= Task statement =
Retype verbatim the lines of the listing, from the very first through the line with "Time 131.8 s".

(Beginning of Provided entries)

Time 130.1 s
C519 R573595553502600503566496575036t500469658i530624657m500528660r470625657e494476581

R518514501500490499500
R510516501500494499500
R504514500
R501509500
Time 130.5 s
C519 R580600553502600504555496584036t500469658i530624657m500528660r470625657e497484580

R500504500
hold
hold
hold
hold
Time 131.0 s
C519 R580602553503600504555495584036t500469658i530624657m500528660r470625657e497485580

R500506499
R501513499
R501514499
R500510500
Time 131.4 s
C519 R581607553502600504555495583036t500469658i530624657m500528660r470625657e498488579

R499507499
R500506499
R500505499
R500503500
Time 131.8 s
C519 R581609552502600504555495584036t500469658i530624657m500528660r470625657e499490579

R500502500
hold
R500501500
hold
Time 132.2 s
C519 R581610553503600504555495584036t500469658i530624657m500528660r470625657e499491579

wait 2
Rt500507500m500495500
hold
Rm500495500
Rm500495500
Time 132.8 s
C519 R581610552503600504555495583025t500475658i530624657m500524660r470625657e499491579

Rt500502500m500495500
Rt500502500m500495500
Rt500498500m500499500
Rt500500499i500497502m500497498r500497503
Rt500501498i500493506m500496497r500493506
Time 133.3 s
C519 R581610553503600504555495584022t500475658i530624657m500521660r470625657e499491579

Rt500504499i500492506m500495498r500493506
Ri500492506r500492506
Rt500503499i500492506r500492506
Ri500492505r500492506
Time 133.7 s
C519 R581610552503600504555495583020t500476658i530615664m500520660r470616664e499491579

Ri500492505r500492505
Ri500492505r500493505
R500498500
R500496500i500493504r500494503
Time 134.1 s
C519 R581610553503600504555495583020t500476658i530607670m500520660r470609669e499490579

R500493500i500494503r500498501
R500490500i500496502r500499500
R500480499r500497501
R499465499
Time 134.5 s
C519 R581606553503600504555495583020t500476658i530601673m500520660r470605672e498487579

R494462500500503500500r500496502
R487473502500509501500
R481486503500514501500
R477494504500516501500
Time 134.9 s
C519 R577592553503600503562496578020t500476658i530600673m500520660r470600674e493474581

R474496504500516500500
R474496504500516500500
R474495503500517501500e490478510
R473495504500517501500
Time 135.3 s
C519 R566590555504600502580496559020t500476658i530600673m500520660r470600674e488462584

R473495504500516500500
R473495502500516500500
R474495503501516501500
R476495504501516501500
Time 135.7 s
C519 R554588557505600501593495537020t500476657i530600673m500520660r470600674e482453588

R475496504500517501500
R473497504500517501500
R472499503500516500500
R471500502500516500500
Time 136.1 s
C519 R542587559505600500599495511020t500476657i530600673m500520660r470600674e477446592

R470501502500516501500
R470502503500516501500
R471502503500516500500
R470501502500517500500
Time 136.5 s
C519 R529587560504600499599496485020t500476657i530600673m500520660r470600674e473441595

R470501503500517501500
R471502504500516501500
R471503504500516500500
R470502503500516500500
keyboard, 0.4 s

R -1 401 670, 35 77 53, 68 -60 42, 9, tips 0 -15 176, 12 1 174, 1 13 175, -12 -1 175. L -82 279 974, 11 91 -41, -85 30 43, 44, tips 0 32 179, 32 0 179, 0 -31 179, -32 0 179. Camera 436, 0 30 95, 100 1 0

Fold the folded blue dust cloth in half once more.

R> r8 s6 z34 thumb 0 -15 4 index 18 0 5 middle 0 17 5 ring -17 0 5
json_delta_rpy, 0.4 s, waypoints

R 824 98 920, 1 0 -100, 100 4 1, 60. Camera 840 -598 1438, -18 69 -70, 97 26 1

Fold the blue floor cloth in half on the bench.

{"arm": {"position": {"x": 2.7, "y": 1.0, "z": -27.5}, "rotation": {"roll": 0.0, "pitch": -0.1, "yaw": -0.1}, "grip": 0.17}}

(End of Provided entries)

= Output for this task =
Time 130.1 s
C519 R573595553502600503566496575036t500469658i530624657m500528660r470625657e494476581

R518514501500490499500
R510516501500494499500
R504514500
R501509500
Time 130.5 s
C519 R580600553502600504555496584036t500469658i530624657m500528660r470625657e497484580

R500504500
hold
hold
hold
hold
Time 131.0 s
C519 R580602553503600504555495584036t500469658i530624657m500528660r470625657e497485580

R500506499
R501513499
R501514499
R500510500
Time 131.4 s
C519 R581607553502600504555495583036t500469658i530624657m500528660r470625657e498488579

R499507499
R500506499
R500505499
R500503500
Time 131.8 s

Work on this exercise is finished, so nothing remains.